The mistakes that ruin studies

These are structural — they can't be fixed in analysis, only in design.

  1. Pseudoreplication. Treating repeated measurements of one unit as independent replicates: 3 mice with 100 cells each is n = 3 (mice), not n = 300 (cells), for any treatment applied to the mouse. The replicate must be at the level the treatment is randomized. This single error invalidates a large share of published experiments.
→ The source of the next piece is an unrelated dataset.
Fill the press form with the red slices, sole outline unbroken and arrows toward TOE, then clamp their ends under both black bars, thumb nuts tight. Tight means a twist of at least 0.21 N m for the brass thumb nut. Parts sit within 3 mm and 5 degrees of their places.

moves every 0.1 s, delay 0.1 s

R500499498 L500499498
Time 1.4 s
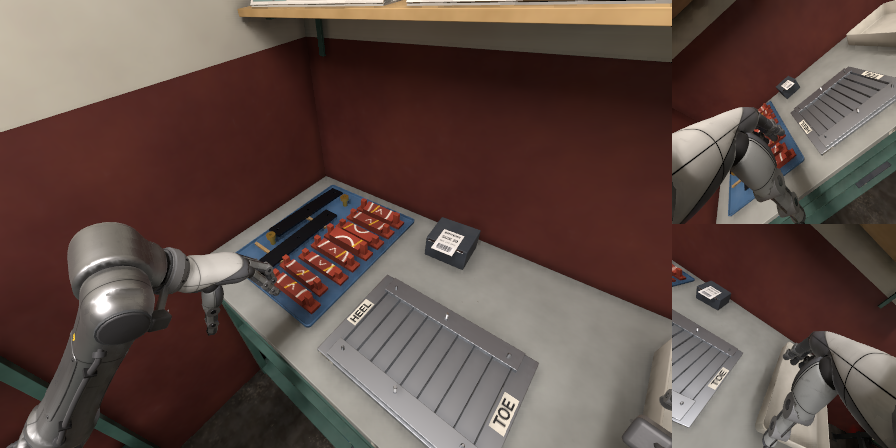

Randomize and replicate at the right level; analyze with the nesting respected (mixed model). See references/design_types.md.
  2. Confounding by a nuisance variable. Running all treatment samples on Monday and all controls on Tuesday confounds treatment with day. Randomize across, or block on, every nuisance factor you can name (batch, day, plate, technician, instrument, position).
  3. No or broken randomization. Convenience assignment (first-come → treatment) lets confounders sneak in. Use a seeded schedule and follow it.
  4. No proper control. Without a concurrent control (and, where relevant, a vehicle/sham and blinding), you can't separate the treatment effect from time, placebo, or handling effects.
  5. Batch effects mistaken for biology. In omics especially, process samples in a randomized/blocked order across batches; never let batch align with the condition.
  6. Edge/position effects on plates. Evaporation and thermal gradients make plate edges differ. Randomize or block sample positions; don't put all controls in column 1.
  7. Aliasing ignored in fractional designs. A low-resolution fractional factorial confounds main effects with interactions; know your alias structure before concluding a factor "has no effect."
  8. Optimizing without curvature. A two-level factorial can't detect a curved response; you'll miss an interior optimum. Use a response-surface design.

Workflow

  1. State the question, the unit, and the response. What is randomized? What is measured? At what level is a true independent replicate? This determines everything.
  2. List nuisance factors (batch, day, site, operator, position) — plan to block, stratify, or randomize across each.
  3. Pick the design using the decision tree and reference files.
  4. Decide replication at the correct level (and get n from the statistical-power skill for the chosen design).
  5. Generate the layout with randomization.py / doe_designs.py, seeded.
  6. Randomize run/processing order and plate/batch positions.
  7. Document the design, seed, and schedule (pre-register if possible) so the analysis is confirmatory and the layout is auditable.
  8. Match the analysis to the design — blocks, strata, clusters, and nesting must appear in the model (hand off to statistical-analysis / statsmodels).

Resources

Scripts

  • scripts/randomization.py — seeded allocation schedules: simple_randomization, block_randomization, stratified_block_randomization, cluster_randomization, assign_factorial_runs, arm_balance.
  • scripts/doe_designs.py — DOE matrices in real units: full_factorial, two_level_factorial, fractional_factorial, plackett_burman, central_composite, box_behnken, latin_hypercube.

References

  • references/randomization_and_blocking.md — randomization methods, blocking, stratification, controls, blinding, batch/plate layout.
  • references/factorial_and_doe.md — factorial and fractional designs, resolution and aliasing, screening, and response-surface methodology.
  • references/design_types.md — completely randomized, randomized block, crossover, repeated-measures, split-plot, Latin-square, cluster, and nested designs; the pseudoreplication problem in depth.
  • references/sequential_and_adaptive.md — group-sequential designs, alpha spending, interim stopping, and adaptive sample-size re-estimation.
  • statistical-power — required sample size / power for the design you've chosen.
  • statistical-analysis — running and reporting the analysis after collection.
  • statsmodels / pymc — fitting the models the design implies.

Key references

  • Fisher, R. A. (1935). The Design of Experiments.
  • Montgomery, D. C. (2019). Design and Analysis of Experiments (10th ed.).
  • Hurlbert, S. H. (1984). Pseudoreplication and the design of ecological field experiments. Ecological Monographs, 54(2), 187–211.
  • Lazic, S. E. (2016). Experimental Design for Laboratory Biologists.